DB-wide serial8 combined with a cipher

If the cipher key is leaked or discovered at any point then this becomes just DB-wide serial8, since the cipher key can't be changed without changing all the existing keys.

UUIDs

Does not meet the last constraint due to their 128-bit nature, but meets the first and second constraints.

Set default to floor(random() * n)

Does not meet the second constraint due to collision risk, but meets the first and last constraints.

Using random combined with a keys base table to keep track of all the keys

This does sort of meet all the constraints. However if a duplicate key is generated the insertion will fail. I am also concerned about any performance / locking issues.

If there is a nice way to make this re-roll until a non-colliding key is found, with good performance, then this would be an acceptable solution.


What is the best way to generate keys in PostgreSQL that meets the three criteria I listed?

semicolon
  • 2,530
  • 27
  • 37
  • 1
    Use a `uuid` if you want a "random" unique value. If you want efficiency, use a sequential value. Trying to do both is not going to be simple. – Gordon Linoff Dec 19 '19 at 12:57
  • @GordonLinoff It's partially about efficiency, but also just about how huge URLs with UUIDs in them are. – semicolon Dec 19 '19 at 13:00
  • Ultimately I need to give out a <10 char key to the user, and I need to never give out the same key for two different objects, and I need to not reveal internal DB information. – semicolon Dec 19 '19 at 13:11
  • You should edit your question to answer the six questions I give in "[Unique Random Identifiers](https://peteroupc.github.io/random.html#Unique_Random_Identifiers)", as they will help you decide how best to generate unique identifiers. In your case, are the IDs the only thing that grants access to the resources they identify, or are only authorized users allowed to access them, even if they know the ID? Do the IDs have to be memorable?
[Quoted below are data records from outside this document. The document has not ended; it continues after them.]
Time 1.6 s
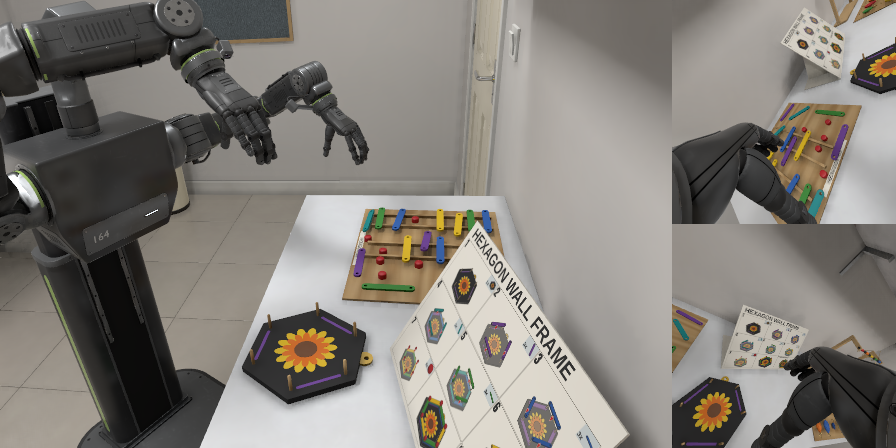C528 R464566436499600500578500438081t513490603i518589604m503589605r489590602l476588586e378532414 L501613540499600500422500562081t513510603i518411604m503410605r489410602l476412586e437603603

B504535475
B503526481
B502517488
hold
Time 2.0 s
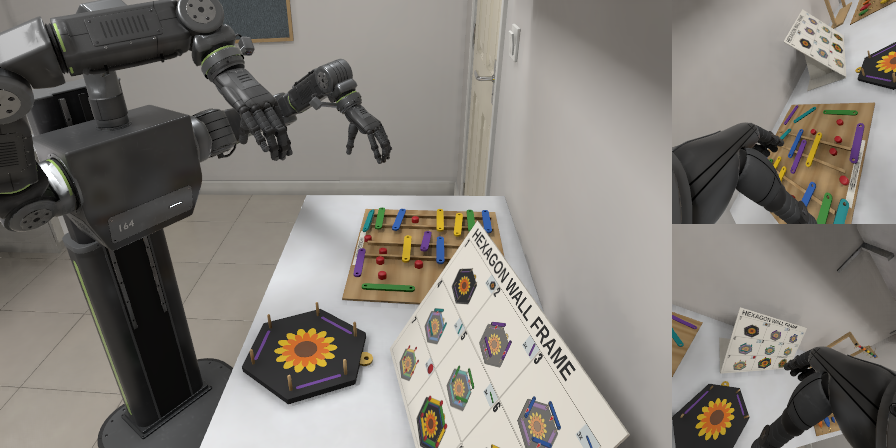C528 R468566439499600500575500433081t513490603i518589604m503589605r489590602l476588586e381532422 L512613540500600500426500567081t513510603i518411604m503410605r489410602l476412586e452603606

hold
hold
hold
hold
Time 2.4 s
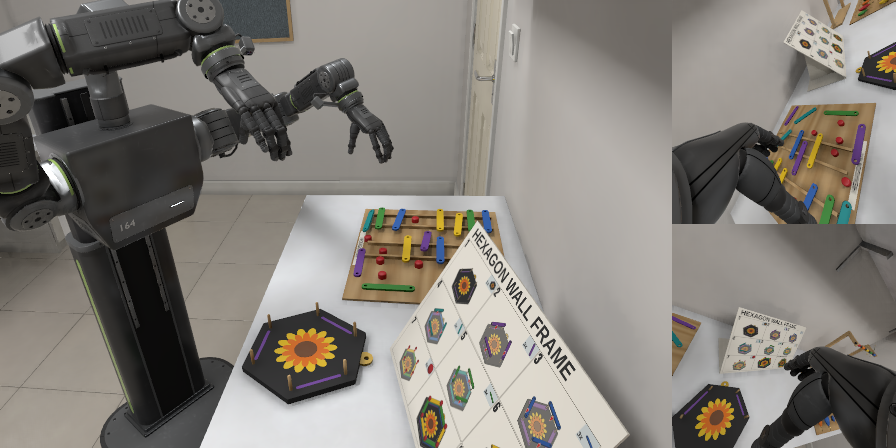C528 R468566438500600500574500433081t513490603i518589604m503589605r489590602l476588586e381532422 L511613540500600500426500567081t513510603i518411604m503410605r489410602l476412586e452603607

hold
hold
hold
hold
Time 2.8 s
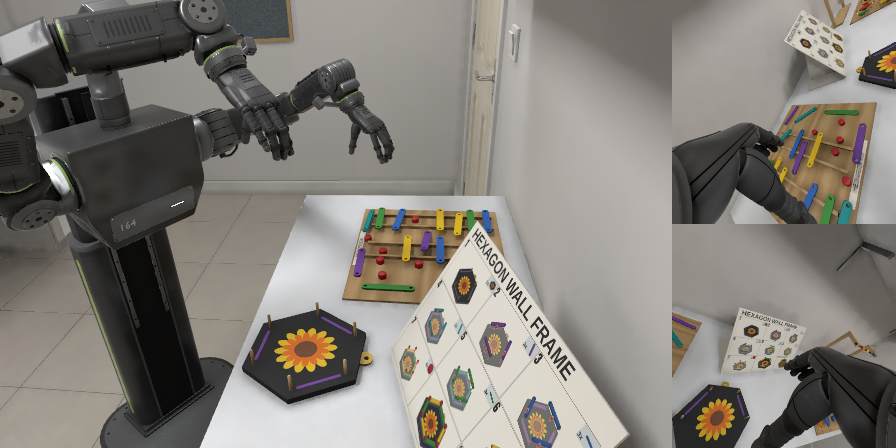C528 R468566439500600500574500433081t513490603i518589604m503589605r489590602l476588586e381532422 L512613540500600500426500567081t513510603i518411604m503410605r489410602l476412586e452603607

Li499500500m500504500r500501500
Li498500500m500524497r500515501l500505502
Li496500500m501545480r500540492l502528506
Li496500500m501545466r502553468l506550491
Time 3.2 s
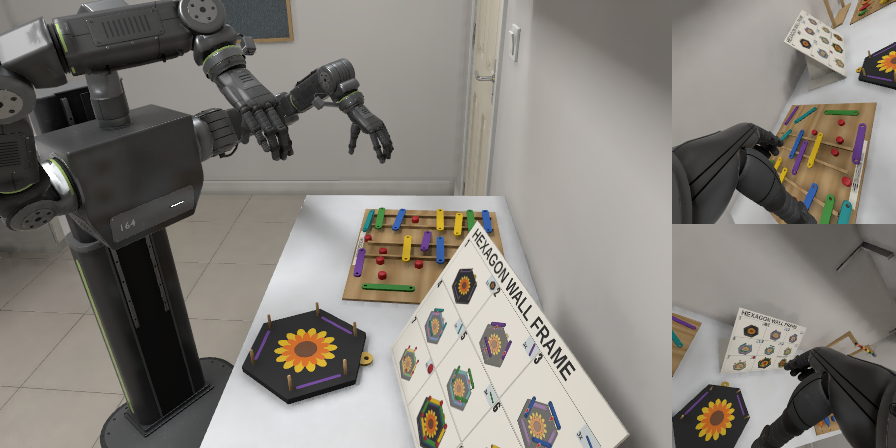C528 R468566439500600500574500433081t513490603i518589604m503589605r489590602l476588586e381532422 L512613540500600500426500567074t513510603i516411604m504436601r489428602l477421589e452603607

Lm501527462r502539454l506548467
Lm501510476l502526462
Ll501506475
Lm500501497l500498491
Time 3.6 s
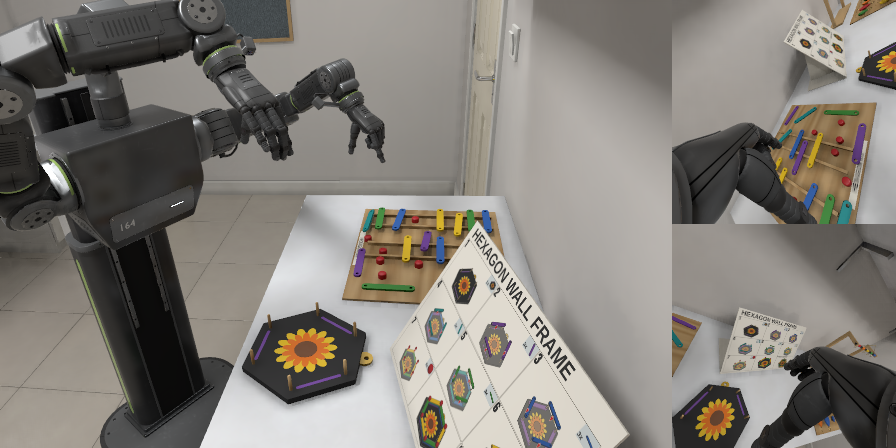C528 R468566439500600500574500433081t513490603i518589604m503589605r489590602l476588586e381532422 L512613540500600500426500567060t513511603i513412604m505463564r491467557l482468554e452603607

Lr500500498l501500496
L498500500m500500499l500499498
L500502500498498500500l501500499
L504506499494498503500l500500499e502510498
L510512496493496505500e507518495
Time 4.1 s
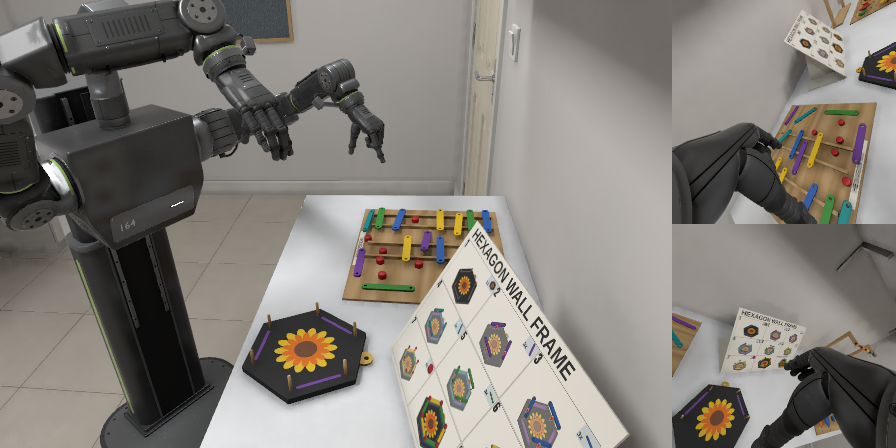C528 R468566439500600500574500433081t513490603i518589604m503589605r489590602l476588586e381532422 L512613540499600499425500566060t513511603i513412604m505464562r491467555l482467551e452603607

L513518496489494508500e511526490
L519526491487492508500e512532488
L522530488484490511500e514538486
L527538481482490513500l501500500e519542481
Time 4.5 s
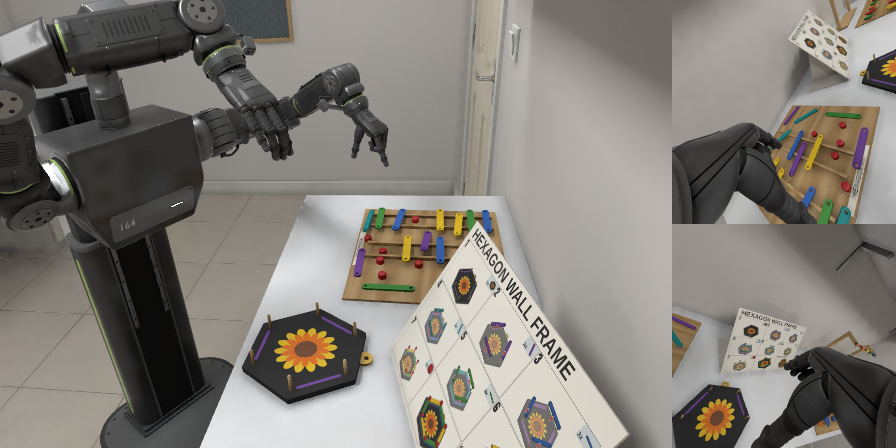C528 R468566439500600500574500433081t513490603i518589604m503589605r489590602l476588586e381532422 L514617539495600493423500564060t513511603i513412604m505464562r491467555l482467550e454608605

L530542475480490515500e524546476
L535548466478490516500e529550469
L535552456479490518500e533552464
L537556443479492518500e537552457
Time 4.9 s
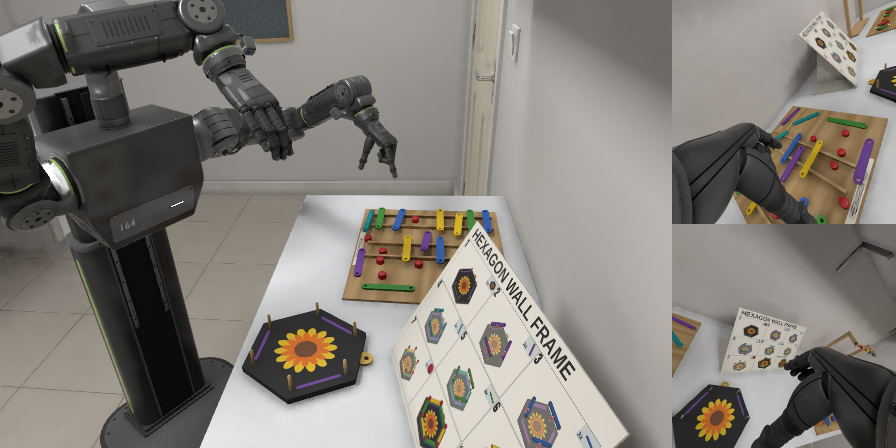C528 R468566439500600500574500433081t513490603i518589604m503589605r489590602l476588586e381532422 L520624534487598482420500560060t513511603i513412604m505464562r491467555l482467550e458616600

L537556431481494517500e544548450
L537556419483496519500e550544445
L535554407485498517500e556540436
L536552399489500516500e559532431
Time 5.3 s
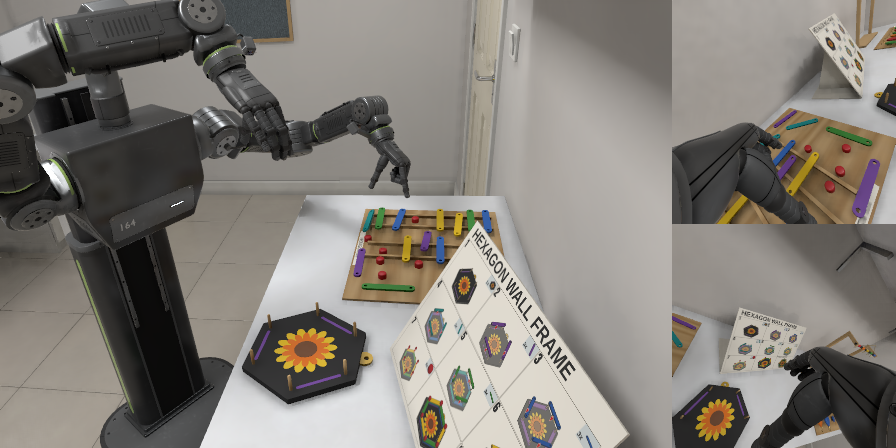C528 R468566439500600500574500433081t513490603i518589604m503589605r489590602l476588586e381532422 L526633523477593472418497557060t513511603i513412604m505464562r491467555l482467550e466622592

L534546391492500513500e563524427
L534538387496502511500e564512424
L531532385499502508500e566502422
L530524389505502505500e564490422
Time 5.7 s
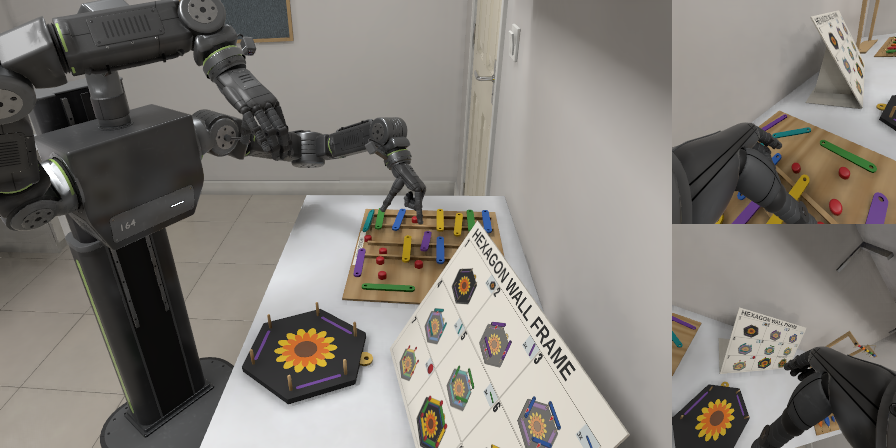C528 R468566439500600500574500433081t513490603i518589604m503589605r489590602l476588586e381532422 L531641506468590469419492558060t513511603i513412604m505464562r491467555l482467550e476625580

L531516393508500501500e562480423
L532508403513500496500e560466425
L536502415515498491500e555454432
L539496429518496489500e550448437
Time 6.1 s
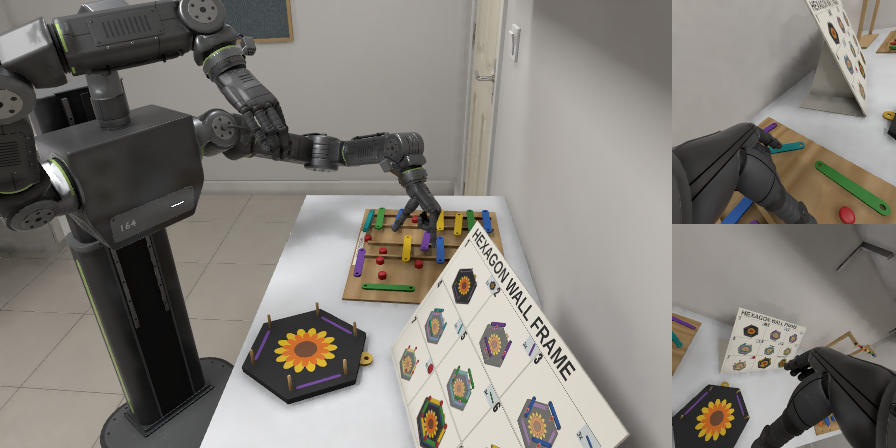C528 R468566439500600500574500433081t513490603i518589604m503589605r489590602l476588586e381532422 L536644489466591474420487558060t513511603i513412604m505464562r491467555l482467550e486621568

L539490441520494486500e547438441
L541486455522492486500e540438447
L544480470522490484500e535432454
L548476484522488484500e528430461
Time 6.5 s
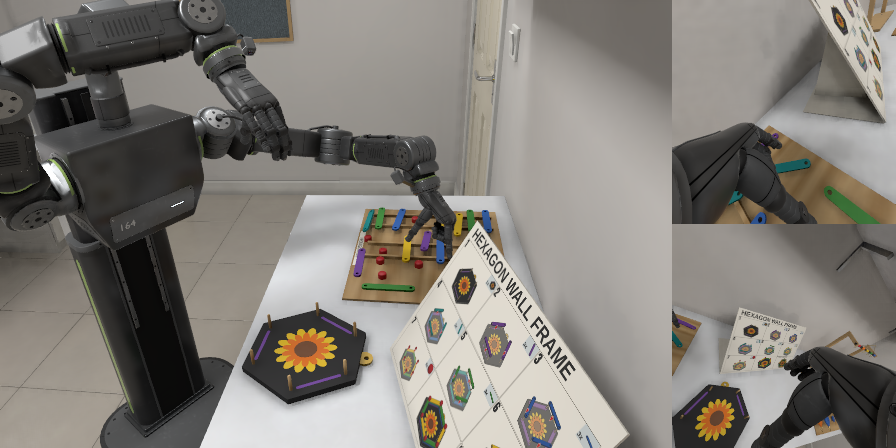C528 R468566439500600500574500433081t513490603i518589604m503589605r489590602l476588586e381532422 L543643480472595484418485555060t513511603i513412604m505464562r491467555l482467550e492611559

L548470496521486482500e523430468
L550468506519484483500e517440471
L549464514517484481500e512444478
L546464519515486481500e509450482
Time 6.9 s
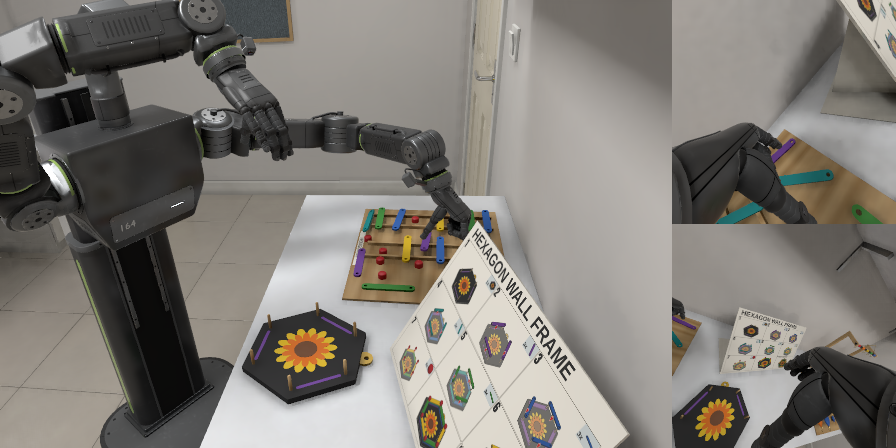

Also, what kinds of resources do the IDs identify, and what do you believe is the maximum number of IDs your application can have? – Peter O. Dec 19 '19 at 13:31
  • @PeterO. To the six questions linked: (1) in theory yes, they are all in a single DB. (2) no, if duplicate is generated it must be rerolled. (3) somewhat hard to guess and dont reveal insertion order or row count. (4) Yes. (5) no, separate authorization. (6) No. – semicolon Dec 19 '19 at 23:00
  • @PeterO. To your questions: (1) There is separate authorization. (2) Do not have to be memorable. (3) All kinds of things, users, articles, relations, topics. (4) So i'd like something flexible, long term I'd like to err on the side of just assume a quadrillion or whatever for safety, but medium term I can constraint it to like a billion or so to keep the base58 encoded keys shorter. – semicolon Dec 19 '19 at 23:09
  • Well, he only sensible way I see is unique int8->int8 mapping, first int8 being DB-wide serial8, second int8 being key. There are several constructs which could be used to do such mapping, but details to be kept private. – Severin Pappadeux Dec 21 '19 at 23:41
  • And any key design based upon random() (or similar function) are open and could be cracked by definition - it is just an algorithm with known and published (for a given version of PSQL) implementation – Severin Pappadeux Dec 21 '19 at 23:43
  • @SeverinPappadeux Once you crack the cipher, you can convert any desired sequential id into the "random" id, and you can also convert back. This means all the usual issues like leaking row insertion frequency and the order in which things were inserted, as well as easy scraping. You can't really "crack" `random()`, you can maybe find some patterns, but as long as `random()` keeps obtaining new entropy not too infrequently then you will NOT have the same vulnerabilities. – semicolon Dec 27 '19 at 00:11
  • @semicolon Well then, I have news for you - random() function in postgresql is an implementation of erand48 from POSIX, which is linear congruential generator and very easy to invert. There is no entropy source in random(), none whatsoever – Severin Pappadeux Dec 27 '19 at 00:53
  • @SeverinPappadeux That's good to know, in that case I would probably like to find a way to use a function that does actually use an entropy source. – semicolon Dec 27 '19 at 04:21
  • You shall try to use https://www.postgresql.org/docs/current/pgcrypto.html#AEN135553, but, as soon as there is true RNG, there is probability of collisions (see birthday paradox mentioned by @PeterO.). – Severin Pappadeux Dec 27 '19 at 16:51
  • @SeverinPappadeux Yeah I plan on detecting collisions. Do you know what the best way to go about doing that is in PostgreSQL? – semicolon Dec 28 '19 at 11:26

1 Answers1

0

If you expect to have no more than a billion identifiers, then generating random 64-bit numbers (so 2^64 possible values) may suit your purposes, as long as you have a way to check those numbers for uniqueness. They should be generated using a cryptographic random number generator (such as secrets.SystemRandom in Python or random_int in PHP).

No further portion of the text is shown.